According to the changes, a firm cannot file for removal of names unless it has filed overdue financial statements and overdue annual returns up to the end of the financial year in which it ceased to carry its business operations. Further, in case a company intends to file the application after the action has been initiated by the Registrar, it will have to file all pending financial statements and all pending annual returns prior to this.
The move comes at a time when the government is trying to quicken the process of closure of companies and has set up the Centre for Processing Accelerated Corporate Exit effective May 1. The thinking however, is that such firms remain accountable and responsible for their actions.
Although the sine qua non that is filing pending financial statements and annual returns for making an application for removal of name from the Register was not formally notified till now, such a pre-requisite was practically posed by the Registrar while disposing of applications, said Sandeep Jhunjhunwala, Partner, Nangia Andersen.

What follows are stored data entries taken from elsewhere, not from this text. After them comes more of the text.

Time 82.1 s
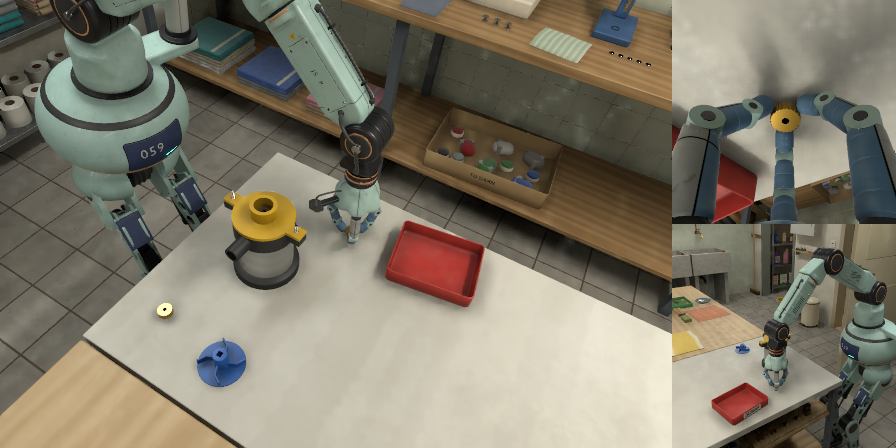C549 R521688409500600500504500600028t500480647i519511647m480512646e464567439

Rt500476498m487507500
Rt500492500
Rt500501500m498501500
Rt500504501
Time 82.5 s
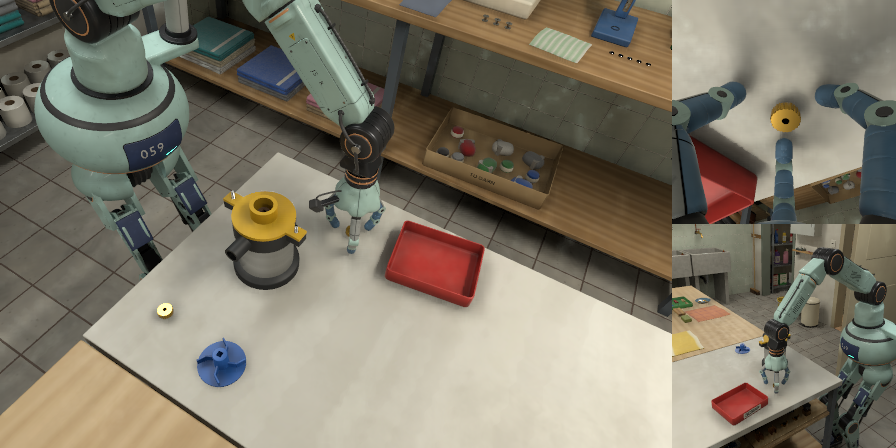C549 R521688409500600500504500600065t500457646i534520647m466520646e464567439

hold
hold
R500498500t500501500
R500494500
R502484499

“The pre-condition of regularising the filing of over-due financial statements and annual returns before filing a strike off application notified on May 10, 2023 puts some screws on stakeholders to stay vigilant while managing the affairs of the company and ensure compliances are observed even where business operations cease,” he said, adding that mounting the guard on compliance management and regulatory filings would be essential to safeguard companies and directors from hefty penalties and additional or late filing fees for non or delayed compliances especially when the company wanting to strike off may have an almost nil cash reserve.

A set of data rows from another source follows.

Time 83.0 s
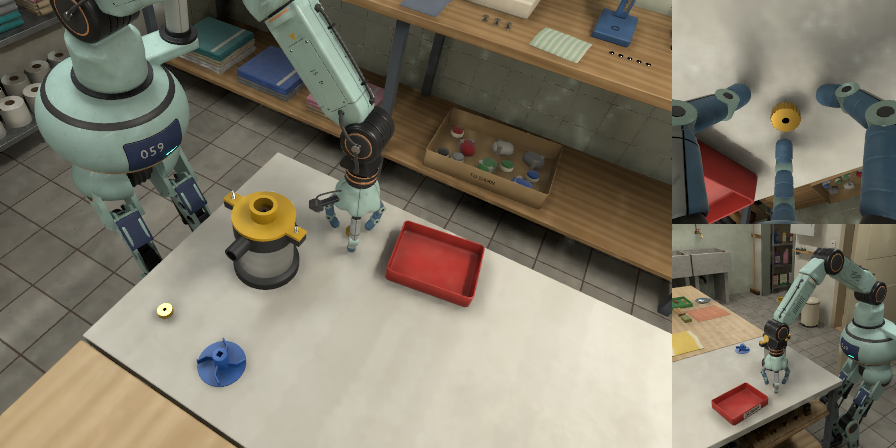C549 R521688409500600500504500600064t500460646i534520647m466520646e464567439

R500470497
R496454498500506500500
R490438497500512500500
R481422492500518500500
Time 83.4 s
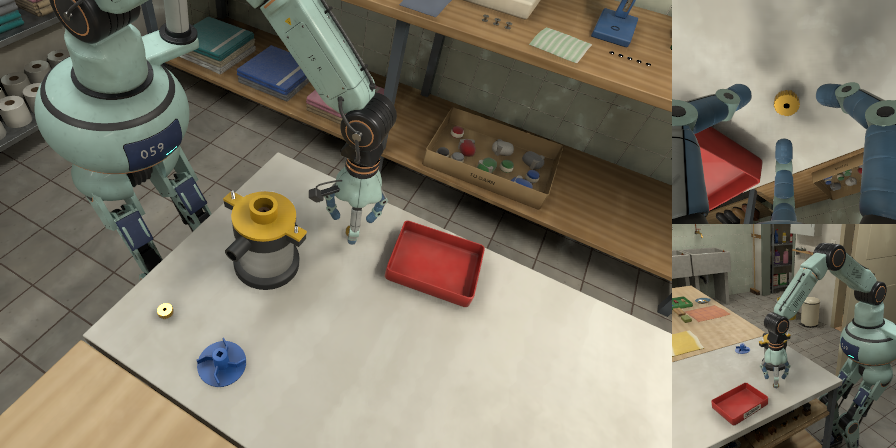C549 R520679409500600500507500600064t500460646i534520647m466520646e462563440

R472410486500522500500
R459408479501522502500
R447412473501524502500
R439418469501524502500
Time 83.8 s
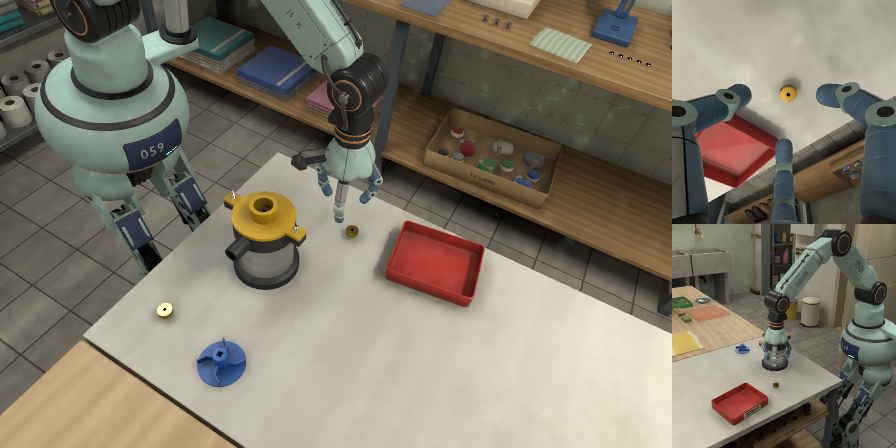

Under the law, a company can apply for strike off of name if it is defunct or the RoC can also initiate the process. Typically, a firm has to extinguish all its liabilities, by a special resolution or consent of 75% members in terms of paid-up share capital, and then file the application.
Nishant Aggarwal, Partner (Audit & Advisory services) at SW India noted that these amendments aim to enhance corporate transparency and compliance in India’s business environment. “The MCA’s move emphasises the importance of fulfilling financial reporting obligations and ensures that companies cannot evade regulatory action by filing for the removal of their name from MCA. These rules are expected to strengthen the integrity of the financial system and safeguard the interests of stakeholders,” he said.
Sudish Sharma, Executive Partner, Lakshmikumaran & Sridharan Attorneys said the amendment promotes transparency and accountability by imposing mandatory requirement with respect to filing of overdue financial statements and annual returns on companies seeking name removal. “The amendment ensures that these companies fulfil their statutory obligations and will also prevent abuse of the process of law and contribute to a more efficient and effective corporate governance regime as envisaged by the current government,” he said.